O comunismo como problema
Por: André Magnelli
Em A atualidade do Manifesto Comunista, Slavoj Žižek propõe respostas a uma questão bem comum para professores, estudantes e pesquisadores. Ela vem logo à mente quando lemos as páginas do Manifesto de Marx e Engels: será que este texto, que em 1848 anunciava o fim do capitalismo e conclamava a união revolucionária do proletariado, possui alguma atualidade hoje?
O livro de Žižek é um ensaio composto por cinco capítulos.
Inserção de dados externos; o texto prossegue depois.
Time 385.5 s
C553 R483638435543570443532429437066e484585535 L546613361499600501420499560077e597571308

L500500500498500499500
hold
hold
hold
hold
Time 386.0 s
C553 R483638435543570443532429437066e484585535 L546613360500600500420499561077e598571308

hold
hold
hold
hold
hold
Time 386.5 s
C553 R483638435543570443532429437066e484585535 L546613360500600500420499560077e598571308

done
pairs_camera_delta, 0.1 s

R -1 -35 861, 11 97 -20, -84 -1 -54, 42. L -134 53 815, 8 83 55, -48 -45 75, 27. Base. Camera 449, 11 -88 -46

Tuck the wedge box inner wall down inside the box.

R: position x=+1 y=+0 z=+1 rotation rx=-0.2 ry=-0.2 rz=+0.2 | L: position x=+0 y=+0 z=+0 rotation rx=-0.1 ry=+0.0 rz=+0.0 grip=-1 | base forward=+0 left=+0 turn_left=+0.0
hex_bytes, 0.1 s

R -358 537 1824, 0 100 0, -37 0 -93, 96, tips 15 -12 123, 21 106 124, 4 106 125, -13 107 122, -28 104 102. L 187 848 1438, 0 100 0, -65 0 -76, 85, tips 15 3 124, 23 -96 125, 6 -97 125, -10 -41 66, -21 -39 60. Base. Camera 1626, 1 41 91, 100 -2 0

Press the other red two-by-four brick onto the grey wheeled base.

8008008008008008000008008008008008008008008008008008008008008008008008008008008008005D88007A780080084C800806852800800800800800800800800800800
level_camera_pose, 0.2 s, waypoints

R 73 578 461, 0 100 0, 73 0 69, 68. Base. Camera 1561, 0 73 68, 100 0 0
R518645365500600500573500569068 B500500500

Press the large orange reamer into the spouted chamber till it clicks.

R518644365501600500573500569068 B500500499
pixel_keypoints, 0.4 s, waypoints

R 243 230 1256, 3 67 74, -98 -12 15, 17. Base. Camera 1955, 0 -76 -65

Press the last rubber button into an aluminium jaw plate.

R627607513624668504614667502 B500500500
Ele não pretende realizar uma exegese, nem também é uma introdução às teses do Manifesto. Tendo sido escrito em 2018, nos 170 anos da publicação, trata-se de uma inteligente reflexão sobre sua “atualidade tardia”.[1] Como herdeiro da tradição marxista, Žižek realiza a costumeira crítica radical do capitalismo, declarando que seu fim está próximo e que o comunismo permanece no horizonte; mas, sendo um pensador independente, ele constata também o fracasso histórico do comunismo e a ausência de qualquer base social para uma revolução. É assim que, para ele, o comunismo só permaneceria possível como um problema, e não uma solução. O comunismo seria uma incógnita das crises de nosso tempo. Um x das questões.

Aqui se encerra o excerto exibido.